Actually, I agree. ***BUT*** Elementary and Middle School students and staff don't need Excel. Virtually any spreadsheet that doesn't produce incorrect answers will satisfy 99.98% of their needs -- which are minimal because few people will actually use a spreadsheet to do even simple tasks... even if they have been trained in how to use them. The School District CFO may need a copy of Excel as may the school clerks since there seems to be no way to keep people from trying to use Excel as a data collection tool. There may even be the odd teacher and student who can benefit from Excel. By all means give it to those who need it. But for the most part, any freeware spreadsheet will do everything that normal people need.
BTW, are you aware that clipboard in Excel works differently than other Windows programs? That's because Microsoft ported Excel and its programmers from the Macintosh, and these folks (who for some unknowable reason are very proud of their user interface) never bothered to bring the clipboard into compliance with the IBM CUA conventions that are used in other Windows software. I expect that the reason that this has never become an issue is not that the Excel user interface is brilliantly designed. It's because very few people actually use the thing.
In five years in a school, I only ever saw Excel actually used by the CFO; the school clerk (for some data collection efforts); in a short unit to teach grade 7-8 students what a spreadsheet is (It reduced students to tears, appallingly often); The staff in a (largely unsuccesful) attempt to automate supply purchasing (Excel really wasn't the right tool); and by the gym teacher who had kids enter their race times after they finished running. Only the first and last efforts really seemed viable. Oh yeah, and I used it occasionally to straighten out data bases and generate specialized reports because it may be a lousy data base manager, but it looks a lot better when your other alternative is Access.
***Educational software isn't written for linux. Too true, but most educational software I have seen is crap anyway***
It really doesn't matter if you (or I) think a given application is crap. It's what the teacher or other user thinks that matters. These are mostly competent people with jobs to do. In my experience, there isn't one IT guy in ten that remotely understands what teachers and school staff do or what tools they actually need. It's their house. You should play by their rules if you can. There are a few exceptions -- for example HTML eMail -- where the security risks to the school network may need to override the user's preferences, but mostly it should be their call.

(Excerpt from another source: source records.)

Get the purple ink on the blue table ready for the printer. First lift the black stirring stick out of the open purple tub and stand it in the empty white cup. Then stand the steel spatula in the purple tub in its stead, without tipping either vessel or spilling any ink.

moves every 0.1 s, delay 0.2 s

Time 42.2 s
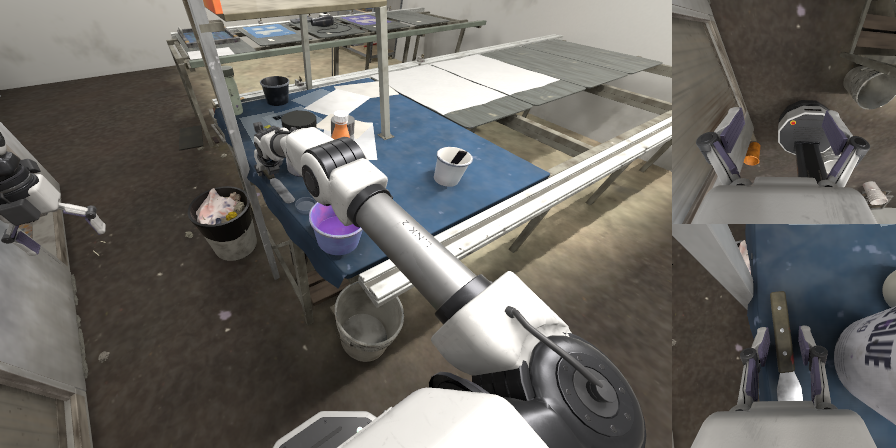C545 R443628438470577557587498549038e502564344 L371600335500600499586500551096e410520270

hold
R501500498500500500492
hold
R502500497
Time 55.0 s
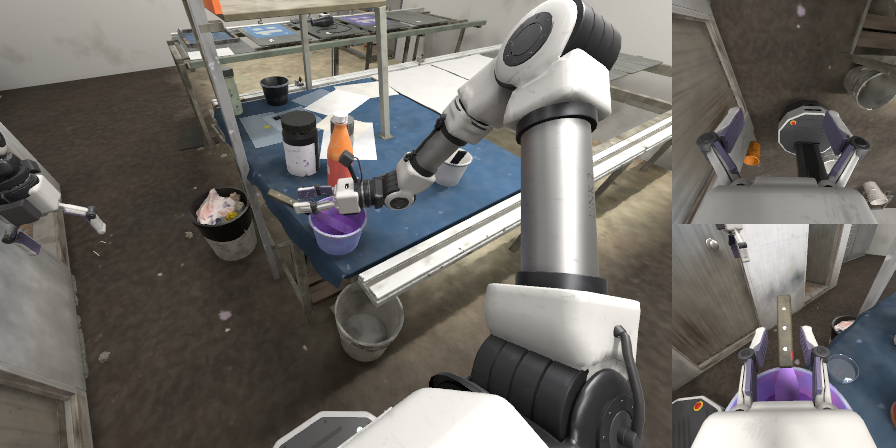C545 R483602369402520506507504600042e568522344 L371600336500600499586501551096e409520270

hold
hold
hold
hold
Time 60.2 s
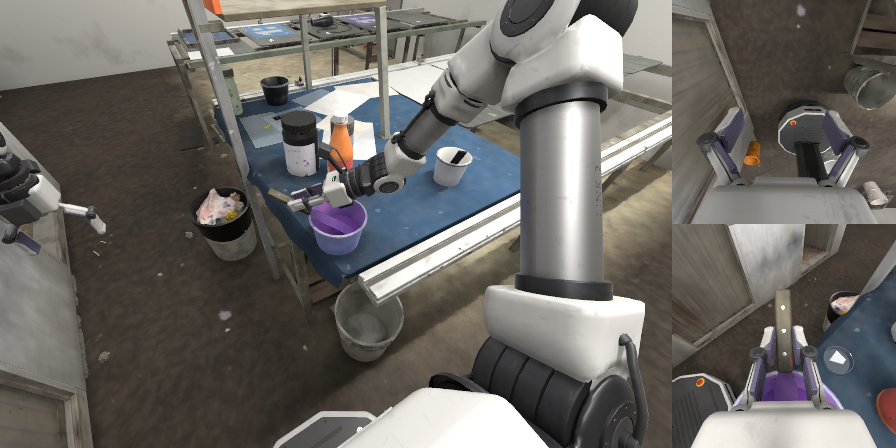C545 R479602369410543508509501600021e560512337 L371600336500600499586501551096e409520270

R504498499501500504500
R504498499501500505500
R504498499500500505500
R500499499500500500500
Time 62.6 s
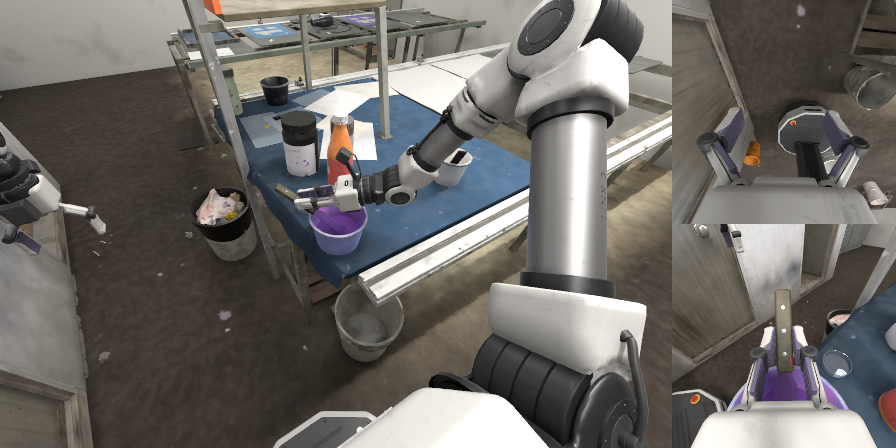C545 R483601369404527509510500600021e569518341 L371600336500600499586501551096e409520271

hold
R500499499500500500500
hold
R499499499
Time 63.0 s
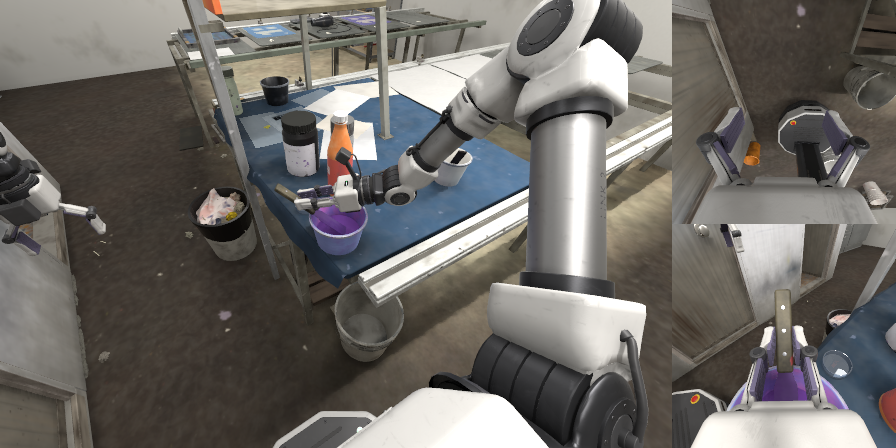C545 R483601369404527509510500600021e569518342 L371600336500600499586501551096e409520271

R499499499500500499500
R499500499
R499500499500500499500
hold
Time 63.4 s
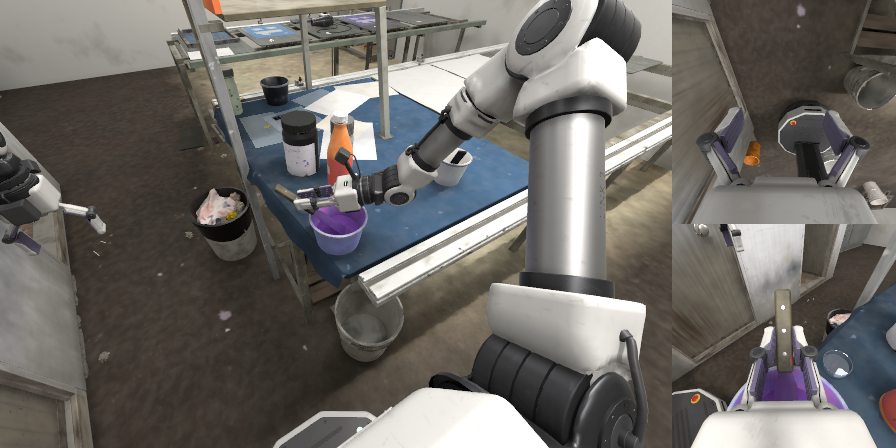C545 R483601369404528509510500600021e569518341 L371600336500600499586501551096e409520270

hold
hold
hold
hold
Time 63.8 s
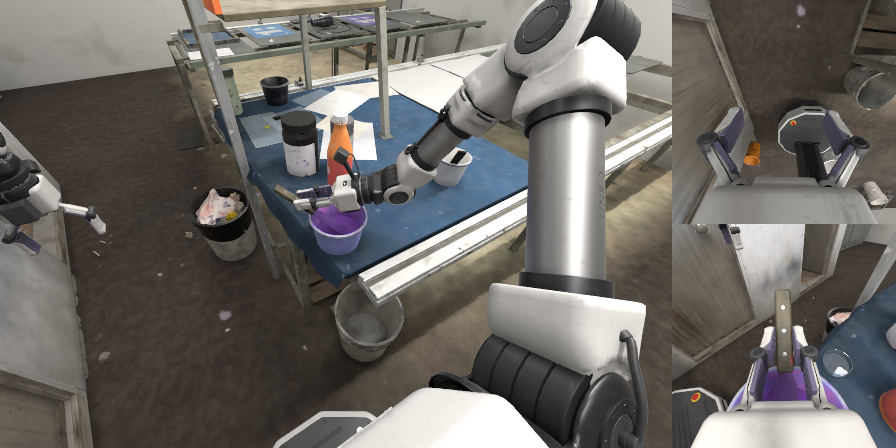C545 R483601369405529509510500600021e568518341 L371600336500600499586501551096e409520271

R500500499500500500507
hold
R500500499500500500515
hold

BTW, if you think that Windows educational software is crap (and in many cases I wouldn't argue with you), is it realistic to propose Web based stuff as an alternative? In my experience, most of it doesn't run anywhere near as well as the Windows based stuff you dislike. IMHO HTML with or without help from CSS,Java, Flash, et al is a long, long way from working even as well as Windows 3. It's OK for simple data presentation applications. Pretty much a disaster beyond that. But that's changing? Sure. In a decade, maybe two, it may well be ready for prime time.
As a retired US school IT guy let me say that there are several issues here: One is operating system. Another is other products -- mostly office suite. A third is standardized reports.
The OS is fairly clear cut. A school in the US simply has to be able to run MSDOS and Windows software. There are 20 years plus of legacy 'stuff' out there that are important to the school -- attendance, grades, stupid bureacratic reports, standardized test scoring, Mario Teaches Typing, etc. They often run only on MS operating systems (and it is often a struggle to get them to run there). There may come a time in the not too distant future when Macs and Linux will run this stuff routinely via emulation or WINE. Great -- but that's not today. In addition, in many countries a copy of Windows must purchased with the machine notwithstanding that is a clear violation of the most basic antitrust principles.
Office Suite products are a different issue. Power Point a pretty good product. Schools need it or something like it. Count it as a plus for Microsoft. Word and Excel OTOH are far too damn complicated for most educational uses. (If you ask me, they are far too damn complicated for most non-educational uses also). Can I use them? Sure. Do I use them? Hardly ever. I Don't do chainsaws either for much the same reason. Should a school have a couple of copies of MSOFFICE or a decent clone around? Absolutely. Should every student and staff member have a copy? That's nuts -- but in more school districts than not, they probably do.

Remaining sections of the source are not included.